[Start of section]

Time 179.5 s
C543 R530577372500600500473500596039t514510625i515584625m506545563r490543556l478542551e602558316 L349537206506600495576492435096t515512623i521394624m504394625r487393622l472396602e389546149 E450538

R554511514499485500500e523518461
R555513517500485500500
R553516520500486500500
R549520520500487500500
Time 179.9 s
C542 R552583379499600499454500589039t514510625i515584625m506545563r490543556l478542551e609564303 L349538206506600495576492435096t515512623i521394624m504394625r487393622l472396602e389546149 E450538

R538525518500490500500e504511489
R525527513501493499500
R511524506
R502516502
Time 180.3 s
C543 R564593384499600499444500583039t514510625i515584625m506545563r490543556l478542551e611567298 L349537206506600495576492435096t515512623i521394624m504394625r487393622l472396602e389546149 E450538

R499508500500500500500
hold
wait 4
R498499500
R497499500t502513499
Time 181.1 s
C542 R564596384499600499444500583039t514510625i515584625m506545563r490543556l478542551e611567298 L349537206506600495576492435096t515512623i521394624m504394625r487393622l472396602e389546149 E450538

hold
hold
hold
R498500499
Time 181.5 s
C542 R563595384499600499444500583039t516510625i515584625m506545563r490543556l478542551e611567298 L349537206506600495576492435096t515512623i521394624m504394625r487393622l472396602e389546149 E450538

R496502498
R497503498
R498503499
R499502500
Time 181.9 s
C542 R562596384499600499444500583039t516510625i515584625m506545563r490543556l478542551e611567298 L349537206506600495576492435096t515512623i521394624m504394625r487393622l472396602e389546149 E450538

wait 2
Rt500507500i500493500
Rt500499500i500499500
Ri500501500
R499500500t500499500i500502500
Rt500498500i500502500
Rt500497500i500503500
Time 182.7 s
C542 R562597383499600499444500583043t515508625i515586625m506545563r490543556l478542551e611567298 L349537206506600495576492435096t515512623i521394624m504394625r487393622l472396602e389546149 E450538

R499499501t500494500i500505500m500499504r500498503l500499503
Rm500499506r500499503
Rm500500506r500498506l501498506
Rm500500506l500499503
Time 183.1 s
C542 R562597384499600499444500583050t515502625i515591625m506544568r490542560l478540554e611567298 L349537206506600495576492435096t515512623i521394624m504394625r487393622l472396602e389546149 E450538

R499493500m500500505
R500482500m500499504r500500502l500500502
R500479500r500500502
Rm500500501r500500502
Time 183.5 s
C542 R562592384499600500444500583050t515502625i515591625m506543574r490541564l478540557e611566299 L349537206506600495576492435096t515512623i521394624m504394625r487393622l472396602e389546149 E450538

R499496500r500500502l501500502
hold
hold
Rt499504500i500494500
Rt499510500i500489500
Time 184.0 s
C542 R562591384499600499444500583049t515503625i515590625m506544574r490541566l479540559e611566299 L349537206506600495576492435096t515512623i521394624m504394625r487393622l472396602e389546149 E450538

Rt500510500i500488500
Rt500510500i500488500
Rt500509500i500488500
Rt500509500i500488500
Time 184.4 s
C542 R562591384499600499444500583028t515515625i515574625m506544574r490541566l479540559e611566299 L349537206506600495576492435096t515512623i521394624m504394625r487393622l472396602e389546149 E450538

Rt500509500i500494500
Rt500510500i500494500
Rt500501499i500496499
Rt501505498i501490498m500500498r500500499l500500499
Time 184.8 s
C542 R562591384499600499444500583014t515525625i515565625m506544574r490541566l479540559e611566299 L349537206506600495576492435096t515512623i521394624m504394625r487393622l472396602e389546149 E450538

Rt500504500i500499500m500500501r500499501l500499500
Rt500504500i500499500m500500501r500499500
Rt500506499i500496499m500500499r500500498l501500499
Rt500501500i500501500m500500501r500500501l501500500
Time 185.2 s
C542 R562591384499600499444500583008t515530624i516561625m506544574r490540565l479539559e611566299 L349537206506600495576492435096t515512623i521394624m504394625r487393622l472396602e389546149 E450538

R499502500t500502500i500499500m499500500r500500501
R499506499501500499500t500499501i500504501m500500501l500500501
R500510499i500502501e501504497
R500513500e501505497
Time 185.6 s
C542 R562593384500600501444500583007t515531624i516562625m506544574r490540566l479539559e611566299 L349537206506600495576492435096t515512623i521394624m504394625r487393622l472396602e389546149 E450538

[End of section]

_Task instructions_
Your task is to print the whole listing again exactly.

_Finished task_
Time 179.5 s
C543 R530577372500600500473500596039t514510625i515584625m506545563r490543556l478542551e602558316 L349537206506600495576492435096t515512623i521394624m504394625r487393622l472396602e389546149 E450538

R554511514499485500500e523518461
R555513517500485500500
R553516520500486500500
R549520520500487500500
Time 179.9 s
C542 R552583379499600499454500589039t514510625i515584625m506545563r490543556l478542551e609564303 L349538206506600495576492435096t515512623i521394624m504394625r487393622l472396602e389546149 E450538

R538525518500490500500e504511489
R525527513501493499500
R511524506
R502516502
Time 180.3 s
C543 R564593384499600499444500583039t514510625i515584625m506545563r490543556l478542551e611567298 L349537206506600495576492435096t515512623i521394624m504394625r487393622l472396602e389546149 E450538

R499508500500500500500
hold
wait 4
R498499500
R497499500t502513499
Time 181.1 s
C542 R564596384499600499444500583039t514510625i515584625m506545563r490543556l478542551e611567298 L349537206506600495576492435096t515512623i521394624m504394625r487393622l472396602e389546149 E450538

hold
hold
hold
R498500499
Time 181.5 s
C542 R563595384499600499444500583039t516510625i515584625m506545563r490543556l478542551e611567298 L349537206506600495576492435096t515512623i521394624m504394625r487393622l472396602e389546149 E450538

R496502498
R497503498
R498503499
R499502500
Time 181.9 s
C542 R562596384499600499444500583039t516510625i515584625m506545563r490543556l478542551e611567298 L349537206506600495576492435096t515512623i521394624m504394625r487393622l472396602e389546149 E450538

wait 2
Rt500507500i500493500
Rt500499500i500499500
Ri500501500
R499500500t500499500i500502500
Rt500498500i500502500
Rt500497500i500503500
Time 182.7 s
C542 R562597383499600499444500583043t515508625i515586625m506545563r490543556l478542551e611567298 L349537206506600495576492435096t515512623i521394624m504394625r487393622l472396602e389546149 E450538

R499499501t500494500i500505500m500499504r500498503l500499503
Rm500499506r500499503
Rm500500506r500498506l501498506
Rm500500506l500499503
Time 183.1 s
C542 R562597384499600499444500583050t515502625i515591625m506544568r490542560l478540554e611567298 L349537206506600495576492435096t515512623i521394624m504394625r487393622l472396602e389546149 E450538

R499493500m500500505
R500482500m500499504r500500502l500500502
R500479500r500500502
Rm500500501r500500502
Time 183.5 s
C542 R562592384499600500444500583050t515502625i515591625m506543574r490541564l478540557e611566299 L349537206506600495576492435096t515512623i521394624m504394625r487393622l472396602e389546149 E450538

R499496500r500500502l501500502
hold
hold
Rt499504500i500494500
Rt499510500i500489500
Time 184.0 s
C542 R562591384499600499444500583049t515503625i515590625m506544574r490541566l479540559e611566299 L349537206506600495576492435096t515512623i521394624m504394625r487393622l472396602e389546149 E450538

Rt500510500i500488500
Rt500510500i500488500
Rt500509500i500488500
Rt500509500i500488500
Time 184.4 s
C542 R562591384499600499444500583028t515515625i515574625m506544574r490541566l479540559e611566299 L349537206506600495576492435096t515512623i521394624m504394625r487393622l472396602e389546149 E450538

Rt500509500i500494500
Rt500510500i500494500
Rt500501499i500496499
Rt501505498i501490498m500500498r500500499l500500499
Time 184.8 s
C542 R562591384499600499444500583014t515525625i515565625m506544574r490541566l479540559e611566299 L349537206506600495576492435096t515512623i521394624m504394625r487393622l472396602e389546149 E450538

Rt500504500i500499500m500500501r500499501l500499500
Rt500504500i500499500m500500501r500499500
Rt500506499i500496499m500500499r500500498l501500499
Rt500501500i500501500m500500501r500500501l501500500
Time 185.2 s
C542 R562591384499600499444500583008t515530624i516561625m506544574r490540565l479539559e611566299 L349537206506600495576492435096t515512623i521394624m504394625r487393622l472396602e389546149 E450538

R499502500t500502500i500499500m499500500r500500501
R499506499501500499500t500499501i500504501m500500501l500500501
R500510499i500502501e501504497
R500513500e501505497
Time 185.6 s
C542 R562593384500600501444500583007t515531624i516562625m506544574r490540566l479539559e611566299 L349537206506600495576492435096t515512623i521394624m504394625r487393622l472396602e389546149 E450538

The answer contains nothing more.